Cell culture and transfection
HEK293T cells, HeLa cells, HepG2 cells and the primary pig fetal fibroblasts (PFFs) cells were all grown at 37 °C, in 5% CO2 in Dulbecco’s modified Eagle medium (DMEM) containing l-glutamine and pyridoxine hydrochloride supplemented with 10% heat-inactivated fetal bovine serum (FBS), 1 mM sodium pyruvate, 1 × NEAA and 1% penicillin and streptomycin. Cells were dissociated using 0.05% trypsin into single cells after washing in phosphate buffer saline and transfected using 4D-Nucleofector. For each transfection, 106 cells were mixed with 100 μL pre-warmed nucleofection reagents. The cell suspensions were then mixed with plasmids and electroporated with a 4D-Nucleofector Device (Lonza). Transfected cells underwent puromycin selection for 5 days to ensure successful transfection and were then analyzed by flow cytometry (BD FACS Calibur).
T7E1 assay
To prepare the genomic DNA from the cells for the T7E1 assay, cells were treated with 500 μL ES cells lysis buffer (100 mM NaCl; 20 mM Tris, pH 7.6; 10 mM EDTA; 0.5% SDS) and 15 μL of proteinase K (from 10 mg/mL stock) at 37 °C for 2–4 h without shaking. The genomic DNA was extracted as previously described [23]. Prior to PCR, 5 μL of genomic DNA was diluted in 15 μL HotShot lysis solution (25 mM NaOH, 0.2 mM EDTA), boiled for 15 min, and then neutralized with 15 μL of 40 mM Tris–Cl. The genomic region flanking the target site for each gene was PCR amplified using Q5 High-Fidelity DNA Polymerase (New England Biolabs, M0491S) following the manufacturer’s instructions. The 200–500 ng purified PCR fragments were mixed with 1 μL 10 × PfuUltra II Reaction Buffer (Agilent) and sterile ultra-pure water to a final volume of 10 μL and were subjected to a re-annealing process to enable heteroduplex formation: 95 °C for 10 min, 95 °C to 85 °C ramping at 2 °C/s, 85 °C to 25 °C at 0.25 °C/s, and 25 °C hold for 1 min. After re-annealing, the products were treated with 10 U of T7E1 enzyme (New England Biolabs) in 15 μL of the reaction mixture at 37 °C for 1 h, and the digested fragments were directly resolved on polyacrylamide gels. The Indel percentage was calculated with the following formula: 100 × (1 − sqrt (1 − (b + c)/(a + b + c))), where “a” represents the gray value of the intact band, and “b” and “c” are the gray values of each cleavage band. The gray values were determined using Image J software.

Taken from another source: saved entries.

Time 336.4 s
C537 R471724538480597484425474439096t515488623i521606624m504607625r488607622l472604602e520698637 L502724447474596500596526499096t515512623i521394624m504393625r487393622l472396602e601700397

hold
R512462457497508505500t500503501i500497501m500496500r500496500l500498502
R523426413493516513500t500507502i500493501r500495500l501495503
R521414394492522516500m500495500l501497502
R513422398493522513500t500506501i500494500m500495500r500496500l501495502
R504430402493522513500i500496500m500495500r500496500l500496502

Junction DNA sequencing by TA cloning
For junction sequence analysis after targeted knock-in, the genomic DNA of pooled cells or picked clones was extracted as described above. The target sites were PCR amplified using the Herculase II Fusion Enzyme (Agilent Technologies, Catalog #600677). For sequence analysis of the PCR product from pooled cells, GoTag polymerase (Agilent Technologies) was used to tail the PCR products, which were then cloned into the pMD19-T vector backbone (TakaRa, Catalog #6013) and sent for sequencing. For direct sequence analysis of the 5′ and 3′ junctions of picked clones, the PCR products were directly purified and sent for sequencing.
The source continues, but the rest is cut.